Tsafrir met us in the Manara, the dilapidated central square that already looked familiar to us from seeing it on the news, sometimes under heavy artillery fire. Tsafrir’s story is in itself quite interesting and emblematic of the deep divisions that haunt the societies on both sides. He was born in Israel, managed to get kicked out of the army and then fled the country, finally adopted German citizenship, and now lives in the West Bank (with his German partner), trying to somehow help people get better access to health care. During lunch and then in his office, with the help of a chillingly clear interactive map, he showed us the Kafkaesque reality that the Israelis have managed to impose on the Palestinians, while at the same time grabbing more and more land from them. It was disheartening to walk through the hilly streets of Ramallah and see in the distance, always on the top of the neighboring hills, the red-tiled roofs of jewish settlement homes.

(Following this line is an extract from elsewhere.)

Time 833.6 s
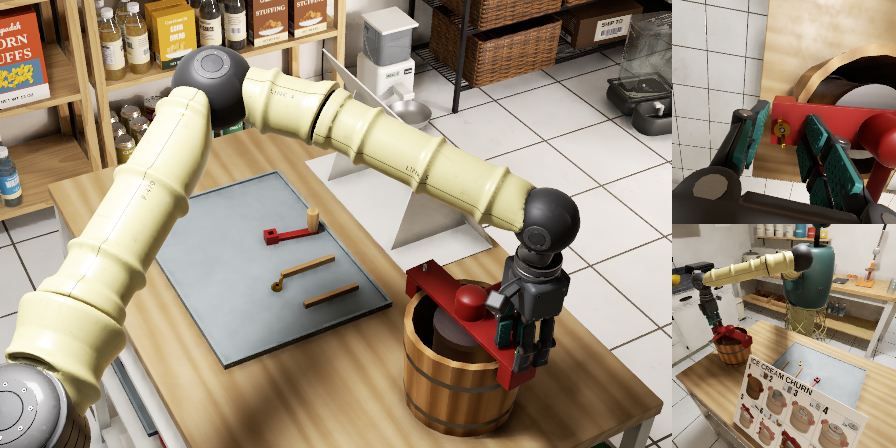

We cannot even begin to describe the perversity of the ways in which Israeli power has managed to subjugate and neutralize Palestinian society, and our short afternoon in their land made it crystal clear to us that the occupation of the West Bank and the construction and expansion of Jewish settlements in the West Bank cannot be tolerated and is the real obstacle to any peace agreement that should lead to these two peoples living side by side. Needless to say, we are revolted by the terrorist tactics of Palestinian militants,  and also firmly support the right of Israel to exist as a Jewish state in this itsy-bitsy plot of land that is so essential to their history, but it is immoral to do so at the expense of the Palestinians being able to live a normal productive life.

Later in the afternoon we visited Arafat’s tomb, not because we hold any particular affection for the man, but because it was the only noteworthy monument in the whole city.

After a cup of very strong muddy coffee and sticky sweet desserts, we boarded the mini-bus back to Jerusalem, and it was on the journey back that we experienced some of the strongest emotions of the day. The bus stops at the checkpoint where all the passengers must disembark, then walk on foot to the other side through a dehumanizing warren of cages, turnstiles,  metal detectors, and Israeli guards behind bulletproof glass. We were lucky that we  and everyone else on the bus got by quickly, but it is known that sometimes there are awful delays at the crossing for no other reason that the guards woke up in a bad mood that day.

It was only as we were driving away from Ramallah that we realized that we were leaving a prison as the exit road skirts closely to the security barrier, topped by several layers of razor wire and dotted here and there by tall observation towers.

It was painful to realize and impossible  to comprehend how after Auschwitz could a Jewsish nation come to build such similar structures. Once again we were caught in the midst of an enormous moral dilemma.

**Note: a couple of days after reading this post, Tsafrir wrote an email to us with the following message:

 
Dear Anthony and Sammy,
I just read your blog. It's very good, though I have one question: "Israel as a Jewish state" - what does that mean for the 20-25% of the population living there who are not Jews? Does one have to accept Iran or Saudia Arabia as Muslim states? Germany as a German state? America as an American state or as a christian state or as a white, male, heterosexual state? What is the the point in stating that Israel must be a Jewish state, instead of saying "the right of Israel to exist"? What we see here is a shift in the discourse. Today, we must say things we didn't have to just 5 years ago. I believe this is part of a discourse forced by peoplewho aim atmarginalising the Palestinians (i.E. Israelis Arabs) living in Israel. Israel is what it is, no more, no less. It has - within the boarders pre 1967 - a Jewish majority and a large Palestinian minority as well as growing non-Jewish, non-Palestinian minorities, it has Hebrew as its main official language, and Arabic as its second. I believe, that we should not fall into this trap, just in order not to seem anti-Israeli and even-sided: We should all stick with what we say in other places as liberals and/or left-wingers: Any state is always the state of all its citizens (or if you want to be more radical: of all of its inhabitants). Point.